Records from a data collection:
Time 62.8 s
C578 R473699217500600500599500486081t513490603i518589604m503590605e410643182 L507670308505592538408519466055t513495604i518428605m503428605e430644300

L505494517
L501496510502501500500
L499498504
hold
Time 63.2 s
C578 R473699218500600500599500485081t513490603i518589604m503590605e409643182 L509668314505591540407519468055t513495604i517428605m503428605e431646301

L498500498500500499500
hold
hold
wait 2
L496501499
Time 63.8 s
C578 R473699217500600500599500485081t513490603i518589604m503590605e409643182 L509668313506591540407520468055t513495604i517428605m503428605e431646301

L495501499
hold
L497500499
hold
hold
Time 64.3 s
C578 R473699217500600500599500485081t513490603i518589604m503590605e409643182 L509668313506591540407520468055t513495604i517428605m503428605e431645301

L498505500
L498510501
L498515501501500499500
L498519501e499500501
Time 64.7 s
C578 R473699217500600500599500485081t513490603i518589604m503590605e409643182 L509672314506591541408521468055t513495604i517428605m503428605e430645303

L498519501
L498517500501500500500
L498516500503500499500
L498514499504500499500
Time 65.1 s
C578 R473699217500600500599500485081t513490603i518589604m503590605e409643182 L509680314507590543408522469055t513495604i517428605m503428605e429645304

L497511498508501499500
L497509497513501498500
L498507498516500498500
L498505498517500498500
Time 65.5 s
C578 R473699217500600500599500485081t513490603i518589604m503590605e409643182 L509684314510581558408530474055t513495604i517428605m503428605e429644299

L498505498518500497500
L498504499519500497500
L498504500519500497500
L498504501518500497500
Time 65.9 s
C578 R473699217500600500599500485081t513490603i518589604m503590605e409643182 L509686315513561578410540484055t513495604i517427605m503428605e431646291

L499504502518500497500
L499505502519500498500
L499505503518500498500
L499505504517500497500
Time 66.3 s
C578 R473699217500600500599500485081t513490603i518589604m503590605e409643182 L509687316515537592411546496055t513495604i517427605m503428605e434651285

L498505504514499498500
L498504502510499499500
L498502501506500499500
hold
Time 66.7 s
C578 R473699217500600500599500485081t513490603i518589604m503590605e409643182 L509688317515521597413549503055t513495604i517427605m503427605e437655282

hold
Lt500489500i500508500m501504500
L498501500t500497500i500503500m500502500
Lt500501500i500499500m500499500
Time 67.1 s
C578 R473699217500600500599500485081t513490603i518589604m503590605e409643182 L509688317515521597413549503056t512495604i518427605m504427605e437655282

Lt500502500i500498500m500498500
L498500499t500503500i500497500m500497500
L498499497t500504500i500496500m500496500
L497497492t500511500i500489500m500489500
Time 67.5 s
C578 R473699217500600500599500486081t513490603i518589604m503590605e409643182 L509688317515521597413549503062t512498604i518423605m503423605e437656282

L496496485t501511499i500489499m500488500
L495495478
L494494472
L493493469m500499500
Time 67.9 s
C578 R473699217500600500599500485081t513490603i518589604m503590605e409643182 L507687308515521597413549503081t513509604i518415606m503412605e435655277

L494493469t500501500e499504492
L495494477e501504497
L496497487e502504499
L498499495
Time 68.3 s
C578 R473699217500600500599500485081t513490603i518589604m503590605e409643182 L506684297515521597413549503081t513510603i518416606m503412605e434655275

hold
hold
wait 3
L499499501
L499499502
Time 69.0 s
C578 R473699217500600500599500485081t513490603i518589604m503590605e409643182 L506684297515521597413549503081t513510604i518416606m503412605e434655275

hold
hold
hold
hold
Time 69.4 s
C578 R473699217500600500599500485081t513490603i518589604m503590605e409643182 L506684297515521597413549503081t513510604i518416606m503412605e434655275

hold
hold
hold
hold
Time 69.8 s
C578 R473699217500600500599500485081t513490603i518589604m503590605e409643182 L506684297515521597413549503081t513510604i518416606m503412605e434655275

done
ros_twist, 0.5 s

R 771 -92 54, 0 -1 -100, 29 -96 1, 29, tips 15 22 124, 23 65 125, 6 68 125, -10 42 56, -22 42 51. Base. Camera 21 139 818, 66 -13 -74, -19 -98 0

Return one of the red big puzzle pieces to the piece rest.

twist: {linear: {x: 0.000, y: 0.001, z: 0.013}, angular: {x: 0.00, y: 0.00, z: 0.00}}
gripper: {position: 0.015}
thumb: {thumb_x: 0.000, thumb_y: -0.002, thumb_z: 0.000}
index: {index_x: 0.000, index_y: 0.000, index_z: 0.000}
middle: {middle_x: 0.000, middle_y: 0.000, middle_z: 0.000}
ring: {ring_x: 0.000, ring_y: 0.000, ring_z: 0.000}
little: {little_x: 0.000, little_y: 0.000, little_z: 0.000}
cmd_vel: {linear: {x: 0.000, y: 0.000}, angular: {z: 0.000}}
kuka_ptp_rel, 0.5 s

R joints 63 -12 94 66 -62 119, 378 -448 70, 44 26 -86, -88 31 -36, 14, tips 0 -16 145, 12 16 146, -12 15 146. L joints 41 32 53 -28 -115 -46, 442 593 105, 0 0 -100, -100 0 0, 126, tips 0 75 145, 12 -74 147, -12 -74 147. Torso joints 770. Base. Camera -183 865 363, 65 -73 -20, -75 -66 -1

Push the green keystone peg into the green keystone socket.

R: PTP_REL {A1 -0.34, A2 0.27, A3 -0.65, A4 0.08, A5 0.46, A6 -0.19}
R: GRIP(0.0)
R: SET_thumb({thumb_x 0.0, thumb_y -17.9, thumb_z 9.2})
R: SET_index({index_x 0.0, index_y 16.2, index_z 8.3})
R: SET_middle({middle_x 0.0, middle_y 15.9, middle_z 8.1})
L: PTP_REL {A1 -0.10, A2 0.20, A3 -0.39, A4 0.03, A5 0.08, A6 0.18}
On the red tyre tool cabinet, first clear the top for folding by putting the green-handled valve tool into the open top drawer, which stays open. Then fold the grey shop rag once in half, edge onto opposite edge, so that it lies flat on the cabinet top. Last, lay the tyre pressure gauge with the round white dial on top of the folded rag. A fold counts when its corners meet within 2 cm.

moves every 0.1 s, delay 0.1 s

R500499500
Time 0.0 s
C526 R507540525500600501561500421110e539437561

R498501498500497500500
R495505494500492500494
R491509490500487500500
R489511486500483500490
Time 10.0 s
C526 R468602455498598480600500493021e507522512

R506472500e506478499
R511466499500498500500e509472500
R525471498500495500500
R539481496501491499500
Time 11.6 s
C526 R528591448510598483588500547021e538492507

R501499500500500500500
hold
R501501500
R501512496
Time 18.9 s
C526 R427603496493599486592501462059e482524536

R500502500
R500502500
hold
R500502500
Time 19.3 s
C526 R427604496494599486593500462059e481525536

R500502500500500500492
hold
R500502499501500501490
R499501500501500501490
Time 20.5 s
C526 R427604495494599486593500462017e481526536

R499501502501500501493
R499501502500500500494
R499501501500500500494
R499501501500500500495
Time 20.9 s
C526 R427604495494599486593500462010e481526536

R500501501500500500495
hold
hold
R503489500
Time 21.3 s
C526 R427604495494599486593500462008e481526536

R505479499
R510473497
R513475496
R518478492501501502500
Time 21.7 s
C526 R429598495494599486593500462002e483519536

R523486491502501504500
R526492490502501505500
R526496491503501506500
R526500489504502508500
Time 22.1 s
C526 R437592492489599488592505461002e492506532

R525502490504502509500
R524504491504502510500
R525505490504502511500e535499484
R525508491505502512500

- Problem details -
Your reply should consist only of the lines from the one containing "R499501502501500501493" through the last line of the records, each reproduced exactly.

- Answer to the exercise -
R499501502501500501493
R499501502500500500494
R499501501500500500494
R499501501500500500495
Time 20.9 s
C526 R427604495494599486593500462010e481526536

R500501501500500500495
hold
hold
R503489500
Time 21.3 s
C526 R427604495494599486593500462008e481526536

R505479499
R510473497
R513475496
R518478492501501502500
Time 21.7 s
C526 R429598495494599486593500462002e483519536

R523486491502501504500
R526492490502501505500
R526496491503501506500
R526500489504502508500
Time 22.1 s
C526 R437592492489599488592505461002e492506532

R525502490504502509500
R524504491504502510500
R525505490504502511500e535499484
R525508491505502512500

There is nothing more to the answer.